Succulent :10: resonance

The next 5 songs are from the 2002 edition of my Valentine’s Day CD.  This was the 3rd year that I celebrated V-Day & made a CD, which I gave to my favorite female friends.  Someday I hope to have my own Valentine…

Versions of love – some innocent or platonic, some not

Succulent – Bif Naked (Bif Naked, © 1994)

…I want to be your entire world…
…you make me feel, succulent…
…let me show you how to kiss me better…

An incredile song by an incredible woman.

Valentine’s Day 2002  song 4 of 20


Went to see Bif live in Madison, WI on a school night a couple of years back.  Only time I have done such a thing, which is good since the car broke down on the way home.

This is how I want to make someone else feel; someone who also makes me feel succulent.

your next bold move :9: resonance

New Year’s Eve about 11:30 PM

your next bold move – ani difranco (gascd, © 2001 / reckoning, © 2001)

Listening to this on the gascd.  Think I’ll start with this – it says a great deal about how I feel…

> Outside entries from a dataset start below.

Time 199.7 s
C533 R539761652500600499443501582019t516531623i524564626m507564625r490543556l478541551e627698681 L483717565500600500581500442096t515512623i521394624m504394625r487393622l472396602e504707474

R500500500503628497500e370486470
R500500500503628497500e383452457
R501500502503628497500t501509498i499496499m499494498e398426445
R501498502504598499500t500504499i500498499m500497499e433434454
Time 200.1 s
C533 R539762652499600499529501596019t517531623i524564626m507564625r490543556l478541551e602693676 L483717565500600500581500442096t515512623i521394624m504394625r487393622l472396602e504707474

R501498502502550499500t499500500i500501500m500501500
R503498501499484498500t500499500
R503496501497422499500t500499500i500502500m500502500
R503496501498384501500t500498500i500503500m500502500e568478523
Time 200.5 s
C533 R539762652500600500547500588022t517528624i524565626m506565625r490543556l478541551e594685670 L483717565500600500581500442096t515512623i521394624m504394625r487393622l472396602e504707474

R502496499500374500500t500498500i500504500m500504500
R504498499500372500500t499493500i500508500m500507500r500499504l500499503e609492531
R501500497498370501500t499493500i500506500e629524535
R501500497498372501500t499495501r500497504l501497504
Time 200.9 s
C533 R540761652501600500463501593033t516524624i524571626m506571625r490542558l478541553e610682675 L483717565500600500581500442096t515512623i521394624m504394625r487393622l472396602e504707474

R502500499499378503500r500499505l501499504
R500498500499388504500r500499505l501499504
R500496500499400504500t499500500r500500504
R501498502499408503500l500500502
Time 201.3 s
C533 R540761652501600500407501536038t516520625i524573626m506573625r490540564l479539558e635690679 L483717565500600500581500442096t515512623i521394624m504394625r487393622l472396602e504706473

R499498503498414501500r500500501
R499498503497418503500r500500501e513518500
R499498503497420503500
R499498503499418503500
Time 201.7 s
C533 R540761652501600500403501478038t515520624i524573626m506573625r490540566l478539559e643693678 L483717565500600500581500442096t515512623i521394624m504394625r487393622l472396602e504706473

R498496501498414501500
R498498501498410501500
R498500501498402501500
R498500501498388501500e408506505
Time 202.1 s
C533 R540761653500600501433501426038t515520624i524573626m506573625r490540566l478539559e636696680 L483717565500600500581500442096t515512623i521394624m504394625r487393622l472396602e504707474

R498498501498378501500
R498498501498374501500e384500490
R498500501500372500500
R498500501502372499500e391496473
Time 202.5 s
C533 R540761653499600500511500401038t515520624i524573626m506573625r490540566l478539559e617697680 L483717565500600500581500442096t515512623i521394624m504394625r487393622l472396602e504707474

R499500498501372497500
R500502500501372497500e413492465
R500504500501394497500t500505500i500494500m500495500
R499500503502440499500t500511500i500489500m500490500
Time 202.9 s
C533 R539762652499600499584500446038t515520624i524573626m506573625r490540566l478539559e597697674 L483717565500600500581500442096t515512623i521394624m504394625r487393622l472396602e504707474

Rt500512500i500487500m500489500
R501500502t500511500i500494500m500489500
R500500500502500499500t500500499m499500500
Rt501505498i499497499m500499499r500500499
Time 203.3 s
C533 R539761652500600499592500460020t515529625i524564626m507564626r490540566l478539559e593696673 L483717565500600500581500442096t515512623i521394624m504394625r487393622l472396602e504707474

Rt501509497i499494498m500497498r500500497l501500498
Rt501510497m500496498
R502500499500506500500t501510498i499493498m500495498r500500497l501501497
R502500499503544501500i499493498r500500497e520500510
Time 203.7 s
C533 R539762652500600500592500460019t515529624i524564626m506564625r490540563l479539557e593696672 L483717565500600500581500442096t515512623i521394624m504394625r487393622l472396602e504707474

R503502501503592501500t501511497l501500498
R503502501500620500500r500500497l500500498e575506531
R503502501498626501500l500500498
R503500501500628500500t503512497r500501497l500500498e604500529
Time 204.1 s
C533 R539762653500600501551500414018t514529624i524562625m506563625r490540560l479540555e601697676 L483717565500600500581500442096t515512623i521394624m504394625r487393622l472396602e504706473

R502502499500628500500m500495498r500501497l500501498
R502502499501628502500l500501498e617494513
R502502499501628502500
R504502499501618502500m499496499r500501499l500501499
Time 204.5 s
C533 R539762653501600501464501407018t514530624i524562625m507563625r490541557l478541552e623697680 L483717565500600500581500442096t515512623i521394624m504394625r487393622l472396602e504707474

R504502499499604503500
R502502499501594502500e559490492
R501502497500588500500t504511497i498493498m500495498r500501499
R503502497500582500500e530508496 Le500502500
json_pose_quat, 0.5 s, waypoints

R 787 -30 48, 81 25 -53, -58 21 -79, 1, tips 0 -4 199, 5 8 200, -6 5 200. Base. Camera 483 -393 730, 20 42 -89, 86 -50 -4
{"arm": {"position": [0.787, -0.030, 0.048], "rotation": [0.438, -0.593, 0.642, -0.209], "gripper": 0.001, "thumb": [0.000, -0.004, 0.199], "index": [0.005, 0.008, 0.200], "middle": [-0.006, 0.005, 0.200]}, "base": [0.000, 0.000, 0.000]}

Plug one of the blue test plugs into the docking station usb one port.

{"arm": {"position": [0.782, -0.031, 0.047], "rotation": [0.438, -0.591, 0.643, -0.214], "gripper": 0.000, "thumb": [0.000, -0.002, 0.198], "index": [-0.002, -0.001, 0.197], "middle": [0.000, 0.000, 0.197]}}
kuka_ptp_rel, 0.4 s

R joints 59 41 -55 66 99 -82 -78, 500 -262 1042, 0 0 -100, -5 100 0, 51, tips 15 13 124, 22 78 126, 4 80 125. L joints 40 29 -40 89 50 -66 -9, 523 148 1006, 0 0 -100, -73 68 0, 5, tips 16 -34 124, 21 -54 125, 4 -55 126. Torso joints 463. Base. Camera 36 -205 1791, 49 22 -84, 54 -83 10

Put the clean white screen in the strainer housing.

1 Jan 02 Listening to Call It Democracy & went out to see the moon & sky.  Quiet out, kind of a shame but I hope it stays that way!  Put on A new millennium… to quiet things down, gascd was a little too lively for just prior to bed.  This was the 1st time in several years that I stayed up past midnight on New Year’s Eve.

5 Jan  Where did my America go?  We are all complicit!  Thank you Dr. Stivers!  I can now verbalize so many more of my thoughts.

The dream vs. history/reality of the America I come to find after being indoctrinated, 1st in school, then in the military.  Where is & what happened to “My America?”  But Ani sums it up better.  (Could also be used to illustrate a lot else.)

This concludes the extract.